Food Addicts Anonymous
- Nickname: FAA
- Formation: 1987; 39 years ago
- Founder: Judith C.
- Founded at: West Palm Beach, Florida
- Type: Mutual-help addiction recovery twelve-step program
- Headquarters: Port St. Lucie, Florida
- Website: faacanhelp.org

= Food Addicts Anonymous =

Twelve-step program

Food Addicts Anonymous (FAA) is a twelve-step program founded in 1987 that is patterned after the Alcoholics Anonymous program. It is for people with food addictions and is based on the premise that some people are addicted to refined high-carbohydrate foods and need to abstain from those foods in order to avoid overconsumption.

==Overview==

Food Addicts Anonymous was founded in 1987 in West Palm Beach, Florida, by a founder who calls herself Judith C.

By 2007 there were over 150 weekly meetings around the world in addition to phone and online meetings.

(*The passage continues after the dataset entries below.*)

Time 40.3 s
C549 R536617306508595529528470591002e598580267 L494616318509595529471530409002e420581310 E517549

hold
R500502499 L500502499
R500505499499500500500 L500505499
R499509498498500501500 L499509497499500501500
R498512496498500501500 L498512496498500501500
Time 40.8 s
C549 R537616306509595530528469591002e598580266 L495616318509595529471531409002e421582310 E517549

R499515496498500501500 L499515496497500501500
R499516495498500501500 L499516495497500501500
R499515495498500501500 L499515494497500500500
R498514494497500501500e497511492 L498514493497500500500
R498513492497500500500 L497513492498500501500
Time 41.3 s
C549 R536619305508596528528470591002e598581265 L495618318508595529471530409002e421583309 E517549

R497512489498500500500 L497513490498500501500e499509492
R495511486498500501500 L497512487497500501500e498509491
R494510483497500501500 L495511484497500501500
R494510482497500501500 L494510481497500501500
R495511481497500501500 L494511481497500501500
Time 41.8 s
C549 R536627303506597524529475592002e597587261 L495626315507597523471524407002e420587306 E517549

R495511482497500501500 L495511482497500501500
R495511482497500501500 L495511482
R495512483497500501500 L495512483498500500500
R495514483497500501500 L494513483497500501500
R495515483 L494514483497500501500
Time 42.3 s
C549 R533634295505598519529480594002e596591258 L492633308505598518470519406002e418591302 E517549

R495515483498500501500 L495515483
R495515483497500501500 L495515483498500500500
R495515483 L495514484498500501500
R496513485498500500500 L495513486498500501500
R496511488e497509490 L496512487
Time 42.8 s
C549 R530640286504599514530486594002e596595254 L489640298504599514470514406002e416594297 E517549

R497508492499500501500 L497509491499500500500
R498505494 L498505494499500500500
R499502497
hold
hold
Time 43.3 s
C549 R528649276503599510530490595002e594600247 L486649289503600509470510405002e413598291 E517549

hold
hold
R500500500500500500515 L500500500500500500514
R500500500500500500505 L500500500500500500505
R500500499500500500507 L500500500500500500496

FAA holds that some people are addicted to certain foods and must abstain from them; like other twelve-step programs, FAA members believe that help from a higher power is necessary for them to avoid the substances they crave. The organization has a suggested food plan that calls for abstinence from sugar, flour, and wheat. All sugars, sugar substitutes, and artificial sweeteners are restricted by the plan. All forms of wheat and flour, including flours not made from wheat, are also restricted. Dietary fats are limited. FAA suggests that its members eat a variety of foods at specified intervals and in set proportions and keep track of what they eat.